Before the game, I wrote this:
Last year, the Pirates were 8-11 against the Cardinals. They lost six of those games by one run (two of those were walkoffs), and another one on a walkoff two-run home run. The Pirates lost the NL Central by two games last year. There are plenty of things that happen in a 162-game season to separate two teams out from each other, but when the 2014 season ended the very top of my “Reasons the Pirates didn’t win the division this year” list was “INFURIATING LOSSES TO THE CARDINALS.”
During the game, the Pirates scored a run on an AJ Burnett single in the sixth inning, then Gregory Polanco walked to load the bases with no outs. Josh Harrison popped up, Andrew McCutchen struck out looking (there was some complaining about the third called strike both from fans and, weirdly enough, from reporters, but the PitchFX shows that while that pitch was awfully close it seems to have hit the corner — the first called strike in that at-bat was unequivocally bad, though) and Neil Walker struck out swinging. In the seventh, the bullpen (Arquimedes Caminero, Antonio Bastardo, and Jared Hughes) combined to blow the 1-0 lead. In the tenth, Rob Scahill gave up a second run*.
Wasting a seven strikeout, two-hit start from AJ Burnett, making three straight outs with the bases loaded without scoring a run, and losing in the tenth on a walkoff single: INFURIATING LOSS TO THE CARDINALS.
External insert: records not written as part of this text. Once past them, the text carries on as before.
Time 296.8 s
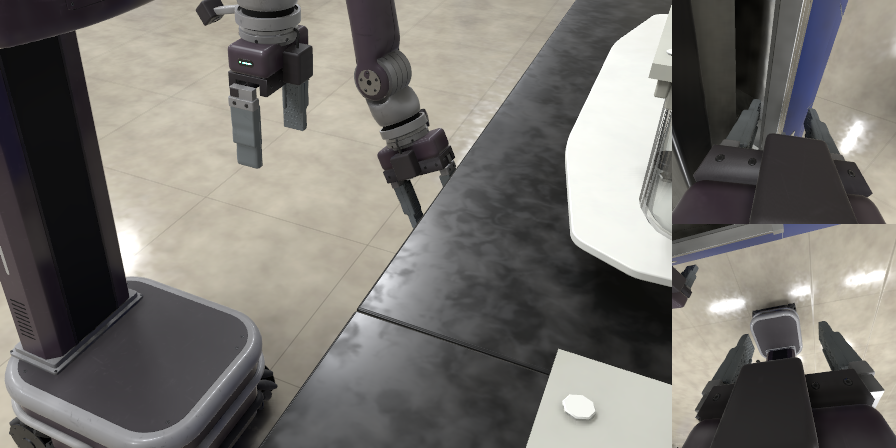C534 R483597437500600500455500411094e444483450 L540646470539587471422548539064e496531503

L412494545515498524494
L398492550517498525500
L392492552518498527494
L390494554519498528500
*It’s easy to be annoyed that Scahill was on the mound in the tenth and not Mark Melancon, but I don’t think that you can be simultaneously mad at Clint Hurdle for keeping Melancon pitching in high leverage situations and mad at Clint Hurdle for pitching Rob Scahill in a high-leverage situation over Mark Melancon. The manager only has so many tools. I guess he could’ve gone to Radhames Liz for the tenth, but my guess is he was using Scahill over Liz because he wanted to more or less empty the bullpen before going to a potential long reliever, which is fine.